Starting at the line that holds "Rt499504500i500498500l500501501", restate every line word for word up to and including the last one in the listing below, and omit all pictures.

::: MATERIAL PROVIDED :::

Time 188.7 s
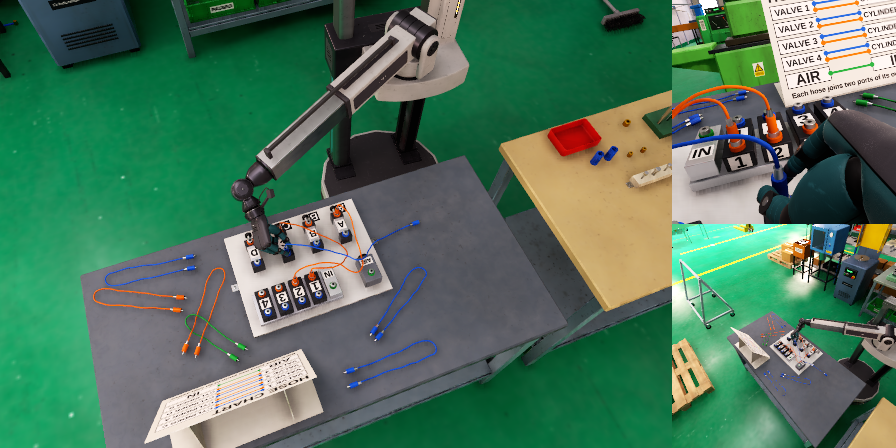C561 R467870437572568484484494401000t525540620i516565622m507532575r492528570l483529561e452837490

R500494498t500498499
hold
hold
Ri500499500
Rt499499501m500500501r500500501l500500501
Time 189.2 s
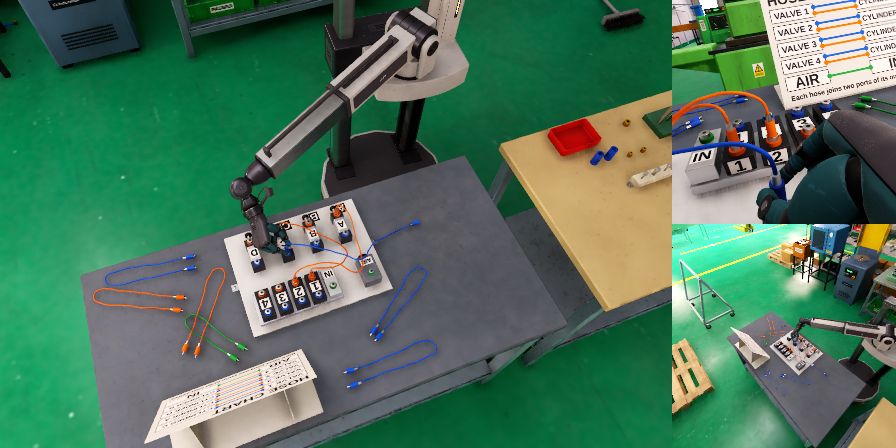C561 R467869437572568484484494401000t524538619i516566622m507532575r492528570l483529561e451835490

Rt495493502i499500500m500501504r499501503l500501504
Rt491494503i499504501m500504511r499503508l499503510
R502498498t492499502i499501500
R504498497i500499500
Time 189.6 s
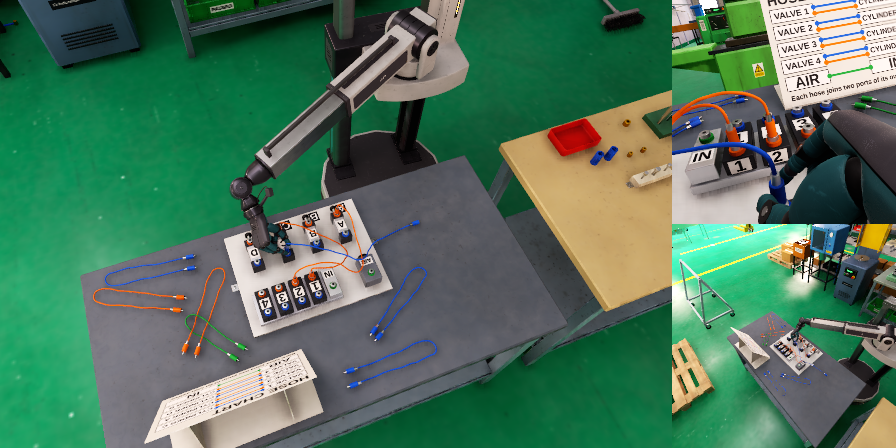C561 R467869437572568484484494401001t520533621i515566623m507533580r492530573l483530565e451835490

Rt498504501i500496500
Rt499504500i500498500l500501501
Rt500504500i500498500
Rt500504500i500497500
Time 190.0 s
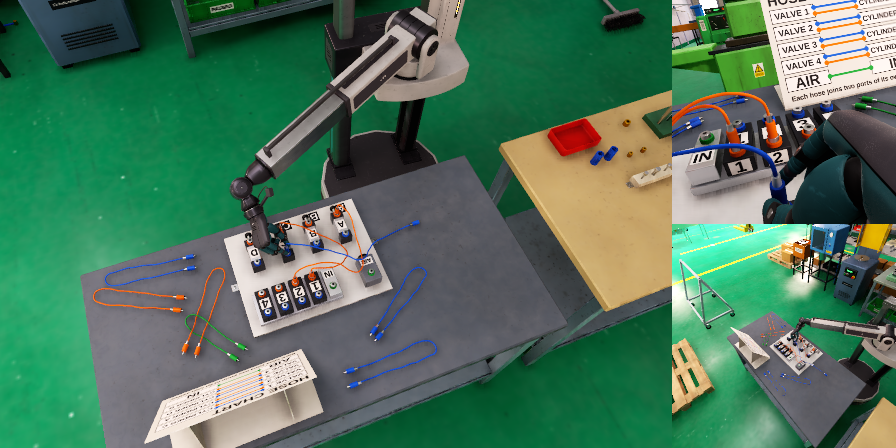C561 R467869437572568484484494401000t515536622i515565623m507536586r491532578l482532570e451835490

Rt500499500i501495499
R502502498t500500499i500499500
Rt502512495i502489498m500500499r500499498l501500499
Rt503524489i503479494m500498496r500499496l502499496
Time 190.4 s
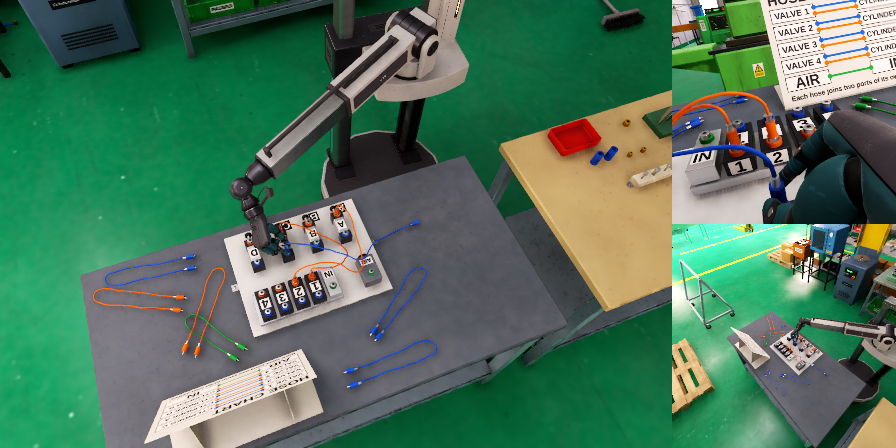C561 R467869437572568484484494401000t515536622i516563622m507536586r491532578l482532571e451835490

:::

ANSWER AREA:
Rt499504500i500498500l500501501
Rt500504500i500498500
Rt500504500i500497500
Time 190.0 s
C561 R467869437572568484484494401000t515536622i515565623m507536586r491532578l482532570e451835490

Rt500499500i501495499
R502502498t500500499i500499500
Rt502512495i502489498m500500499r500499498l501500499
Rt503524489i503479494m500498496r500499496l502499496
Time 190.4 s
C561 R467869437572568484484494401000t515536622i516563622m507536586r491532578l482532571e451835490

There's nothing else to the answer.